From Burnham noting that space looked different in the Mirror Universe, the implication was that it was some quirk of physics, rather than biology, and that Vulcans, Bajorans, Klingons, and so on from the MU would also have slightly more dark-adapted eyesight then their Prime Universe counterparts.
Indeed, she even noted something like "even light shines differently here." Which I assumed was the writers' intent to say the stars aren't as bright in the Mirror Universe as they are in the Prime, which doesn't really make any sense, if there was that much of a difference in how bright the stars are in the MU it should impact which planets life could develop on, but that's what we're going with I guess.

Then again, in the third season Kovich did say that Mirror humans have a genetic predisposition towards being evil.
 
That's your head canon, then.

No, it's recognizing that that claim in one single Discovery episode contradicts everything else that the Trek franchise has ever established about who and what Mirror characters are. If a claim in one episode is outweighed or contradicted by all the other evidence, then it can be presumed to be an error or an anomaly, like "James R. Kirk," or the "faster than light, no left or right" nonsense claimed in "Fury."


From Burnham noting that space looked different in the Mirror Universe, the implication was that it was some quirk of physics, rather than biology, and that Vulcans, Bajorans, Klingons, and so on from the MU would also have slightly more dark-adapted eyesight then their Prime Universe counterparts.

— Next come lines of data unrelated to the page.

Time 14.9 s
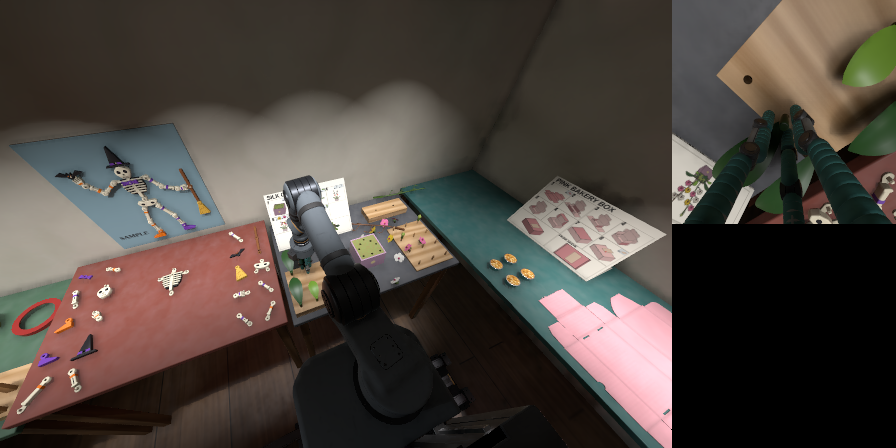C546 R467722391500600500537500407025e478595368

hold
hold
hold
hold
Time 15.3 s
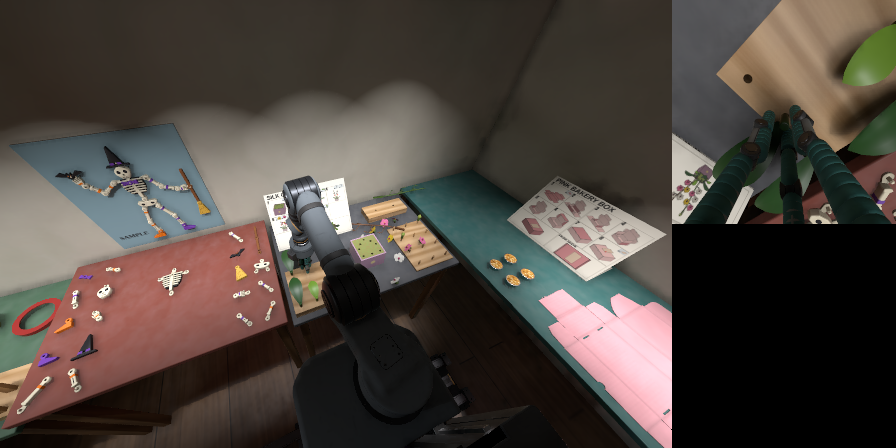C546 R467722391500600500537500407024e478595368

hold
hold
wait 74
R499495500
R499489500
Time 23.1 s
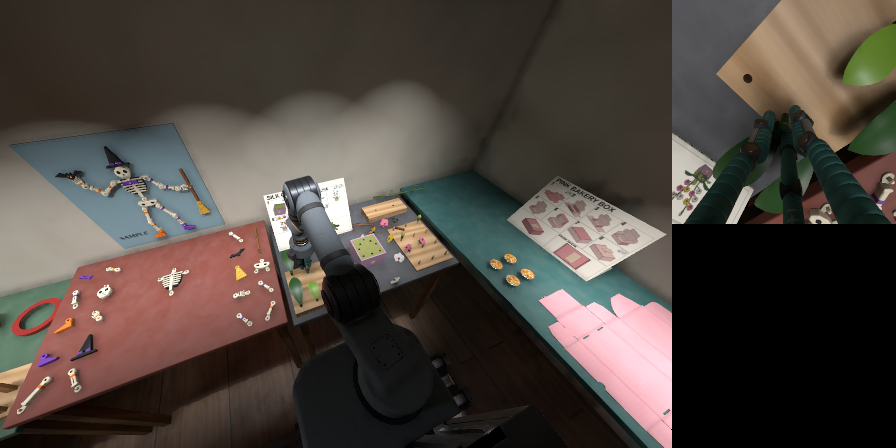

Again, that's a claim in a single episode that has no support anywhere else in the franchise and is difficult if not impossible to reconcile with what had previously been established. It's also missing the whole thematic point of the Mirror Universe. The point of "Mirror, Mirror" was not that the Imperial characters were the polar opposites of Kirk and his crew, but that they were only slightly different, that it was disturbingly easy to slip into their roles because the potential for savagery still existed within everyone. That's why the episode title is a quote from the Magic Mirror in Snow White, which reveals the truth about people. It's not about opposition or alienness, it's about showing us a side of ourselves that we try to deny. DSC's writers misunderstood that and cheapened the concept by reinterpreting Mirror humans as just another alien species.


Then again, in the third season Kovich did say that Mirror humans have a genetic predisposition towards being evil.

Which, again, is profoundly missing the point of "Mirror, Mirror." It's moral cowardice, letting humans off the hook by pretending that we don't have the same inherent capacity for evil. TOS always understood that being good is a choice to transcend our darker side. "We're killers, but we won't kill -- today." That choice is the only difference between Federation and Empire.
 
"You're sensitive to light."
"Only compared to a human from your universe. It's the singular biological difference between our two races."


(DSC 1x12)

From Burnham noting that space looked different in the Mirror Universe
Though it could easily be chalked up to Burnham musing poetically.

The actual dialogue:

"The forest is dark, but I can see him through the trees. [...] I can't rest here. Not really. My eyes open,
but it's like waking from the worst nightmare I could imagine. Even the light is different. The cosmos has lost its brilliance. And everywhere I turn, there's fear."
 
"You're sensitive to light."
"Only compared to a human from your universe. It's the singular biological difference between our two races."


(DSC 1x12)

Which is obviously nonsense. How could a different "race" have the same individuals? And why is it only Mirror humans who are treated as somehow a different species and not Mirror Vulcans or Bajorans or Klingons or the rest?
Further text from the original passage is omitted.